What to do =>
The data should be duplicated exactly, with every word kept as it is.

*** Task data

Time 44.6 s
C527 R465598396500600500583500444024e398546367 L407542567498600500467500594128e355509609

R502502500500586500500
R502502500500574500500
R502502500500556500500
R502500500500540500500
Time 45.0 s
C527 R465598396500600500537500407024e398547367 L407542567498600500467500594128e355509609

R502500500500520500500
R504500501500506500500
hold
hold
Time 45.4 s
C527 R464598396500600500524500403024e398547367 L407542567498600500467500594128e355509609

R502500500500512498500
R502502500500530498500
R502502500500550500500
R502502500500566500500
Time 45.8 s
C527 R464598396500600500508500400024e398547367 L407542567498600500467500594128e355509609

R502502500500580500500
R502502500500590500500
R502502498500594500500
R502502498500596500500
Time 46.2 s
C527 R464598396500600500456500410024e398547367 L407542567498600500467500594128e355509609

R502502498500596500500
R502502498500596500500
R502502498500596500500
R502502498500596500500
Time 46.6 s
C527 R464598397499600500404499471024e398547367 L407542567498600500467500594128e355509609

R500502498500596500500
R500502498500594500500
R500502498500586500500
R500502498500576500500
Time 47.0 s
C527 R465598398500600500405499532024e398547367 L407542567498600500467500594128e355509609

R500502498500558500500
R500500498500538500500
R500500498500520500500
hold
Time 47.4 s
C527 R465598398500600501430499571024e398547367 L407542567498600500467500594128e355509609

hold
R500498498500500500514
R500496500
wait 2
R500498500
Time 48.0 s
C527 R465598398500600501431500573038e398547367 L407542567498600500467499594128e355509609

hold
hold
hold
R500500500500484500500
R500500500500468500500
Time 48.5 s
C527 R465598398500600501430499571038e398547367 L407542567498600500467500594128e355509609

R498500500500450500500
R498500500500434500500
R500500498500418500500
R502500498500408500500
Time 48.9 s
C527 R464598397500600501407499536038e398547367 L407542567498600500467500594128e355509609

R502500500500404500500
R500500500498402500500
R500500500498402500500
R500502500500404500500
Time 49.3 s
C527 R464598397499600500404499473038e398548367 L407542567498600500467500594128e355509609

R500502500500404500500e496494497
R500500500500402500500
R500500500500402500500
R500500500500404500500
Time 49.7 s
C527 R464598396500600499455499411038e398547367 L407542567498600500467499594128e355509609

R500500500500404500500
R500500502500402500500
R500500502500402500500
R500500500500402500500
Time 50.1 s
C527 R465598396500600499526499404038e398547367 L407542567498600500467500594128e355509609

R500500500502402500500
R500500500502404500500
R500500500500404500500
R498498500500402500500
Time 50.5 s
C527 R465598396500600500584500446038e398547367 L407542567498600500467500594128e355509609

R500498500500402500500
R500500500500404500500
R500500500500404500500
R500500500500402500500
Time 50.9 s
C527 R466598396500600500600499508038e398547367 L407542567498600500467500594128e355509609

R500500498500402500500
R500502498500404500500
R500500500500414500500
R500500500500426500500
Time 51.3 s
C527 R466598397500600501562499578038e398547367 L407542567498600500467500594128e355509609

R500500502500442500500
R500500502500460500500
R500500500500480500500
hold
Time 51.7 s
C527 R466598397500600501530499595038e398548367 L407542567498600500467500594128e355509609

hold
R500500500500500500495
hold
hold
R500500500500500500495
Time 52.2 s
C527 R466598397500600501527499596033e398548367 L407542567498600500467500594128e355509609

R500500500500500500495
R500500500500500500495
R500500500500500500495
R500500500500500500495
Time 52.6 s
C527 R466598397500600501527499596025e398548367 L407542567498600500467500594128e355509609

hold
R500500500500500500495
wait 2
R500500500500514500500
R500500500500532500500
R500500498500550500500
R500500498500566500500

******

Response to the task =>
Time 44.6 s
C527 R465598396500600500583500444024e398546367 L407542567498600500467500594128e355509609

R502502500500586500500
R502502500500574500500
R502502500500556500500
R502500500500540500500
Time 45.0 s
C527 R465598396500600500537500407024e398547367 L407542567498600500467500594128e355509609

R502500500500520500500
R504500501500506500500
hold
hold
Time 45.4 s
C527 R464598396500600500524500403024e398547367 L407542567498600500467500594128e355509609

R502500500500512498500
R502502500500530498500
R502502500500550500500
R502502500500566500500
Time 45.8 s
C527 R464598396500600500508500400024e398547367 L407542567498600500467500594128e355509609

R502502500500580500500
R502502500500590500500
R502502498500594500500
R502502498500596500500
Time 46.2 s
C527 R464598396500600500456500410024e398547367 L407542567498600500467500594128e355509609

R502502498500596500500
R502502498500596500500
R502502498500596500500
R502502498500596500500
Time 46.6 s
C527 R464598397499600500404499471024e398547367 L407542567498600500467500594128e355509609

R500502498500596500500
R500502498500594500500
R500502498500586500500
R500502498500576500500
Time 47.0 s
C527 R465598398500600500405499532024e398547367 L407542567498600500467500594128e355509609

R500502498500558500500
R500500498500538500500
R500500498500520500500
hold
Time 47.4 s
C527 R465598398500600501430499571024e398547367 L407542567498600500467500594128e355509609

hold
R500498498500500500514
R500496500
wait 2
R500498500
Time 48.0 s
C527 R465598398500600501431500573038e398547367 L407542567498600500467499594128e355509609

hold
hold
hold
R500500500500484500500
R500500500500468500500
Time 48.5 s
C527 R465598398500600501430499571038e398547367 L407542567498600500467500594128e355509609

R498500500500450500500
R498500500500434500500
R500500498500418500500
R502500498500408500500
Time 48.9 s
C527 R464598397500600501407499536038e398547367 L407542567498600500467500594128e355509609

R502500500500404500500
R500500500498402500500
R500500500498402500500
R500502500500404500500
Time 49.3 s
C527 R464598397499600500404499473038e398548367 L407542567498600500467500594128e355509609

R500502500500404500500e496494497
R500500500500402500500
R500500500500402500500
R500500500500404500500
Time 49.7 s
C527 R464598396500600499455499411038e398547367 L407542567498600500467499594128e355509609

R500500500500404500500
R500500502500402500500
R500500502500402500500
R500500500500402500500
Time 50.1 s
C527 R465598396500600499526499404038e398547367 L407542567498600500467500594128e355509609

R500500500502402500500
R500500500502404500500
R500500500500404500500
R498498500500402500500
Time 50.5 s
C527 R465598396500600500584500446038e398547367 L407542567498600500467500594128e355509609

R500498500500402500500
R500500500500404500500
R500500500500404500500
R500500500500402500500
Time 50.9 s
C527 R466598396500600500600499508038e398547367 L407542567498600500467500594128e355509609

R500500498500402500500
R500502498500404500500
R500500500500414500500
R500500500500426500500
Time 51.3 s
C527 R466598397500600501562499578038e398547367 L407542567498600500467500594128e355509609

R500500502500442500500
R500500502500460500500
R500500500500480500500
hold
Time 51.7 s
C527 R466598397500600501530499595038e398548367 L407542567498600500467500594128e355509609

hold
R500500500500500500495
hold
hold
R500500500500500500495
Time 52.2 s
C527 R466598397500600501527499596033e398548367 L407542567498600500467500594128e355509609

R500500500500500500495
R500500500500500500495
R500500500500500500495
R500500500500500500495
Time 52.6 s
C527 R466598397500600501527499596025e398548367 L407542567498600500467500594128e355509609

hold
R500500500500500500495
wait 2
R500500500500514500500
R500500500500532500500
R500500498500550500500
R500500498500566500500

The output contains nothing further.